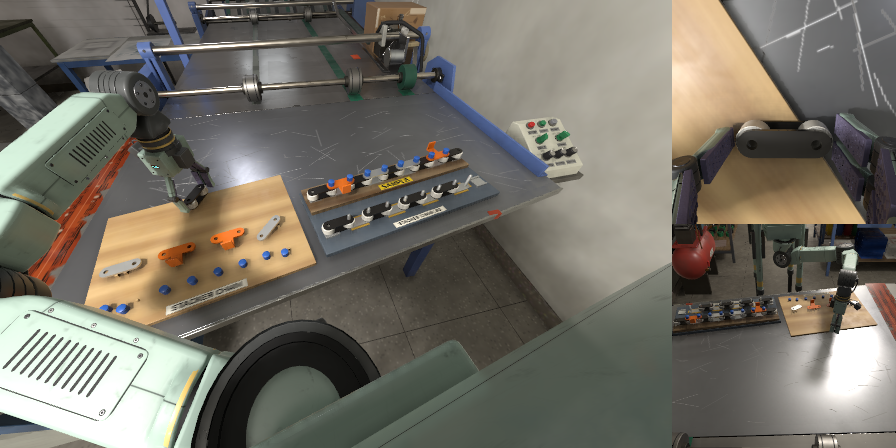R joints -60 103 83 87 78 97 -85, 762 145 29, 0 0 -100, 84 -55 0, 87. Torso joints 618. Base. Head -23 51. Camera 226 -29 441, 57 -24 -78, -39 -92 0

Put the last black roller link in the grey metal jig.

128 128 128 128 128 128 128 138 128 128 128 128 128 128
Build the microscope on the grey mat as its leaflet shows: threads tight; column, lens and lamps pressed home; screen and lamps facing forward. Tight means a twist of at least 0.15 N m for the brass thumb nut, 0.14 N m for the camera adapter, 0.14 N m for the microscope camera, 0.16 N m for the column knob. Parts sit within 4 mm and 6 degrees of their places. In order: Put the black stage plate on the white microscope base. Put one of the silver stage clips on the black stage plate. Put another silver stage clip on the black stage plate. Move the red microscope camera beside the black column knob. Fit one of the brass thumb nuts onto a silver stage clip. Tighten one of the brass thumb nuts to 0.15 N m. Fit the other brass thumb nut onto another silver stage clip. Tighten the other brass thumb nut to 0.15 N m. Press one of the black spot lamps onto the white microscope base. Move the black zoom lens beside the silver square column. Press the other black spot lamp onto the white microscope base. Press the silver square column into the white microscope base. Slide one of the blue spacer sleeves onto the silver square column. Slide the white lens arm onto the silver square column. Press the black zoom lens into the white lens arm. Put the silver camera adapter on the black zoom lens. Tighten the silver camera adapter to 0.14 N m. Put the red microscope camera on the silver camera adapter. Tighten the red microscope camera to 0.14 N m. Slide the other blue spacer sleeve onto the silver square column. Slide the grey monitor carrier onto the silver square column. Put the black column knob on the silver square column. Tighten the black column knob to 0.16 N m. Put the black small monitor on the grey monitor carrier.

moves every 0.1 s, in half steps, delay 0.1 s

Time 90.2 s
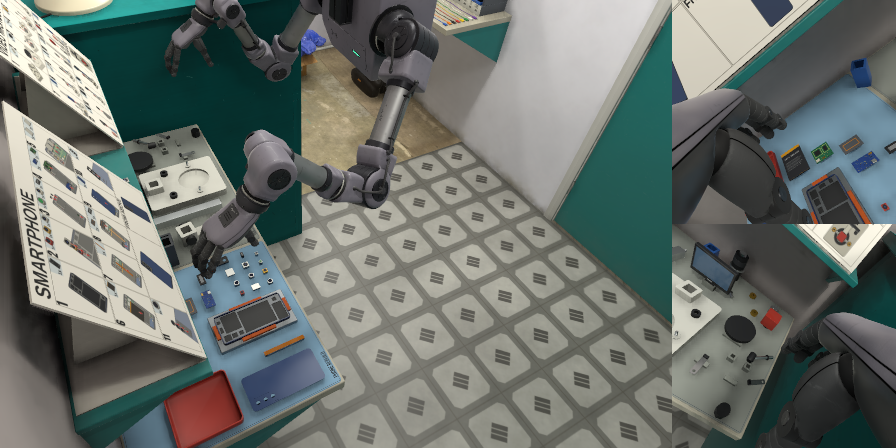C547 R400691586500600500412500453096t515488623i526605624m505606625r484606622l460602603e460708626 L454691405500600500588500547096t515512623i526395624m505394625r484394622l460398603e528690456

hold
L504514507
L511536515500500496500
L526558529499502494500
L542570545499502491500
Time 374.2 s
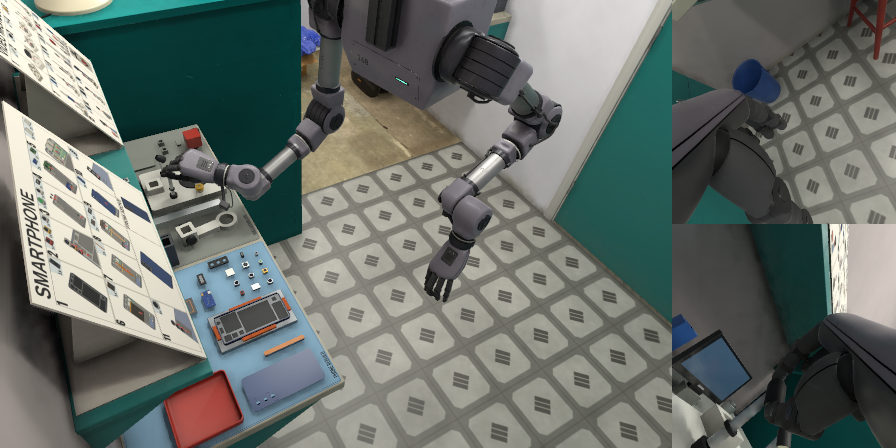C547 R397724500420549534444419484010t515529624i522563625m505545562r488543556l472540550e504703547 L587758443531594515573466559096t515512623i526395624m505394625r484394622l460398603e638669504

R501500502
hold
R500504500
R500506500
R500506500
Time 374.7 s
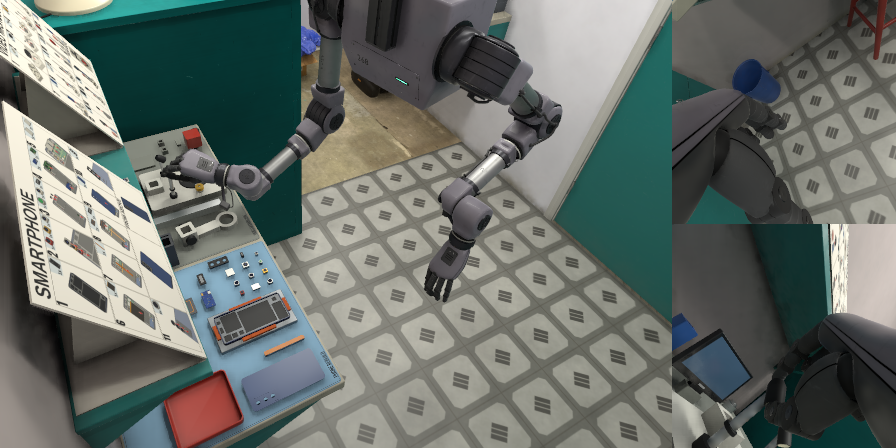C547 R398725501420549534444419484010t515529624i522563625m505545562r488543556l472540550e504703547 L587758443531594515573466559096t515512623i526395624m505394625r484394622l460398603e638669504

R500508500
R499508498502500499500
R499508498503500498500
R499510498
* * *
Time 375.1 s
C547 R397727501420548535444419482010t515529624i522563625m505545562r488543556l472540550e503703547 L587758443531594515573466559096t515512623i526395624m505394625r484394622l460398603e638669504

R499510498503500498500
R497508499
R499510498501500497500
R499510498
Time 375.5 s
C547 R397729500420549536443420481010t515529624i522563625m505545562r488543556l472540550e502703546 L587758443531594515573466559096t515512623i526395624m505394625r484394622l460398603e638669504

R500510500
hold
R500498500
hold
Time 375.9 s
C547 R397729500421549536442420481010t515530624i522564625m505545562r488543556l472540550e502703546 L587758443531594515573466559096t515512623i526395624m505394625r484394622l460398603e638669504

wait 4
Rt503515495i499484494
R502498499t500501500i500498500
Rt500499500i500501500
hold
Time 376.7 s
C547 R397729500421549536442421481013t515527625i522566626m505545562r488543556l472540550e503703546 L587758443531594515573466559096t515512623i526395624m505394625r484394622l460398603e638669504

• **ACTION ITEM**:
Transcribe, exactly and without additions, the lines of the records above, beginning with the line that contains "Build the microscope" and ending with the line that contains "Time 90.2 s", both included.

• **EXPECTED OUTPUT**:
Build the microscope on the grey mat as its leaflet shows: threads tight; column, lens and lamps pressed home; screen and lamps facing forward. Tight means a twist of at least 0.15 N m for the brass thumb nut, 0.14 N m for the camera adapter, 0.14 N m for the microscope camera, 0.16 N m for the column knob. Parts sit within 4 mm and 6 degrees of their places. In order: Put the black stage plate on the white microscope base. Put one of the silver stage clips on the black stage plate. Put another silver stage clip on the black stage plate. Move the red microscope camera beside the black column knob. Fit one of the brass thumb nuts onto a silver stage clip. Tighten one of the brass thumb nuts to 0.15 N m. Fit the other brass thumb nut onto another silver stage clip. Tighten the other brass thumb nut to 0.15 N m. Press one of the black spot lamps onto the white microscope base. Move the black zoom lens beside the silver square column. Press the other black spot lamp onto the white microscope base. Press the silver square column into the white microscope base. Slide one of the blue spacer sleeves onto the silver square column. Slide the white lens arm onto the silver square column. Press the black zoom lens into the white lens arm. Put the silver camera adapter on the black zoom lens. Tighten the silver camera adapter to 0.14 N m. Put the red microscope camera on the silver camera adapter. Tighten the red microscope camera to 0.14 N m. Slide the other blue spacer sleeve onto the silver square column. Slide the grey monitor carrier onto the silver square column. Put the black column knob on the silver square column. Tighten the black column knob to 0.16 N m. Put the black small monitor on the grey monitor carrier.

moves every 0.1 s, in half steps, delay 0.1 s

Time 90.2 s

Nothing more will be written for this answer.